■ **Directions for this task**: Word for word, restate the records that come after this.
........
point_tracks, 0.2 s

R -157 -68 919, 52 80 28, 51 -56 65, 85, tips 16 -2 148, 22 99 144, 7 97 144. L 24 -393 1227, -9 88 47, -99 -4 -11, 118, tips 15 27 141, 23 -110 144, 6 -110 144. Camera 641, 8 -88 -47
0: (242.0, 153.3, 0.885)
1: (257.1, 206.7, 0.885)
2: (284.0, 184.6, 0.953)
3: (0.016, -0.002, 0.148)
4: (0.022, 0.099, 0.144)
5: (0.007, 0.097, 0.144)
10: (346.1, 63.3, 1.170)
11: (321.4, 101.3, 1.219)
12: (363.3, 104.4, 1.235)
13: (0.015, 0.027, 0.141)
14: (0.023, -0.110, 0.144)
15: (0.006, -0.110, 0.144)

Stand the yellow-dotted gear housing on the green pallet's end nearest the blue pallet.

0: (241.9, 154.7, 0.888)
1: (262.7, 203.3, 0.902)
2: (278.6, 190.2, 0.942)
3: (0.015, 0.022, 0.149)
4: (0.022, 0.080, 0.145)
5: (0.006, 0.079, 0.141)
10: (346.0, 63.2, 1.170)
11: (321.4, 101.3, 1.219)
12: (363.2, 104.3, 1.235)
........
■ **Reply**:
point_tracks, 0.2 s

R -157 -68 919, 52 80 28, 51 -56 65, 85, tips 16 -2 148, 22 99 144, 7 97 144. L 24 -393 1227, -9 88 47, -99 -4 -11, 118, tips 15 27 141, 23 -110 144, 6 -110 144. Camera 641, 8 -88 -47
0: (242.0, 153.3, 0.885)
1: (257.1, 206.7, 0.885)
2: (284.0, 184.6, 0.953)
3: (0.016, -0.002, 0.148)
4: (0.022, 0.099, 0.144)
5: (0.007, 0.097, 0.144)
10: (346.1, 63.3, 1.170)
11: (321.4, 101.3, 1.219)
12: (363.3, 104.4, 1.235)
13: (0.015, 0.027, 0.141)
14: (0.023, -0.110, 0.144)
15: (0.006, -0.110, 0.144)

Stand the yellow-dotted gear housing on the green pallet's end nearest the blue pallet.

0: (241.9, 154.7, 0.888)
1: (262.7, 203.3, 0.902)
2: (278.6, 190.2, 0.942)
3: (0.015, 0.022, 0.149)
4: (0.022, 0.080, 0.145)
5: (0.006, 0.079, 0.141)
10: (346.0, 63.2, 1.170)
11: (321.4, 101.3, 1.219)
12: (363.2, 104.3, 1.235)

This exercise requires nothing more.